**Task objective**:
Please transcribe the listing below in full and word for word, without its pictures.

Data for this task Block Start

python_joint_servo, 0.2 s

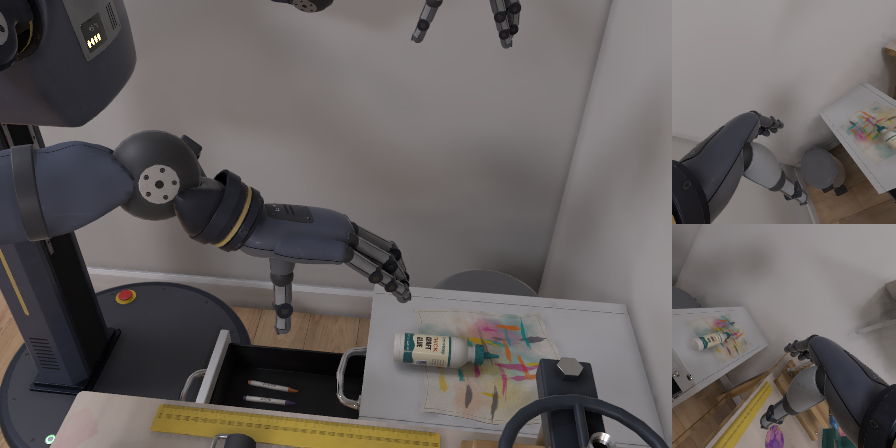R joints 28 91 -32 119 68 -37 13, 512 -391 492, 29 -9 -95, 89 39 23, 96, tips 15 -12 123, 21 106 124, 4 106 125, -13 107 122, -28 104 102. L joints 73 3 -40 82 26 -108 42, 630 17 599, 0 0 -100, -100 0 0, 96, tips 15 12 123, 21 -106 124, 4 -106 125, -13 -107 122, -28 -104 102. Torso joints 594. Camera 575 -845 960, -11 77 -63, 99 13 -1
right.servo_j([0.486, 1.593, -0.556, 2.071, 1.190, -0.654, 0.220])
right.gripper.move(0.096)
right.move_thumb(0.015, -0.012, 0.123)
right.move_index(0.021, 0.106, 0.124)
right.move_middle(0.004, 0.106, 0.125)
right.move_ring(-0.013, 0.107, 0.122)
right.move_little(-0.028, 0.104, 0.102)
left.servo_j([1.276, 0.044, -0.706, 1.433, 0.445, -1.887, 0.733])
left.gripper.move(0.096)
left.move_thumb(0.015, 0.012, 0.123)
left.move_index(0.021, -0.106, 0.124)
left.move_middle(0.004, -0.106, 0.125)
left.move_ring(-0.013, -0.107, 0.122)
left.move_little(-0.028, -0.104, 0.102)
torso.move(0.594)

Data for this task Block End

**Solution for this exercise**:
python_joint_servo, 0.2 s

R joints 28 91 -32 119 68 -37 13, 512 -391 492, 29 -9 -95, 89 39 23, 96, tips 15 -12 123, 21 106 124, 4 106 125, -13 107 122, -28 104 102. L joints 73 3 -40 82 26 -108 42, 630 17 599, 0 0 -100, -100 0 0, 96, tips 15 12 123, 21 -106 124, 4 -106 125, -13 -107 122, -28 -104 102. Torso joints 594. Camera 575 -845 960, -11 77 -63, 99 13 -1
right.servo_j([0.486, 1.593, -0.556, 2.071, 1.190, -0.654, 0.220])
right.gripper.move(0.096)
right.move_thumb(0.015, -0.012, 0.123)
right.move_index(0.021, 0.106, 0.124)
right.move_middle(0.004, 0.106, 0.125)
right.move_ring(-0.013, 0.107, 0.122)
right.move_little(-0.028, 0.104, 0.102)
left.servo_j([1.276, 0.044, -0.706, 1.433, 0.445, -1.887, 0.733])
left.gripper.move(0.096)
left.move_thumb(0.015, 0.012, 0.123)
left.move_index(0.021, -0.106, 0.124)
left.move_middle(0.004, -0.106, 0.125)
left.move_ring(-0.013, -0.107, 0.122)
left.move_little(-0.028, -0.104, 0.102)
torso.move(0.594)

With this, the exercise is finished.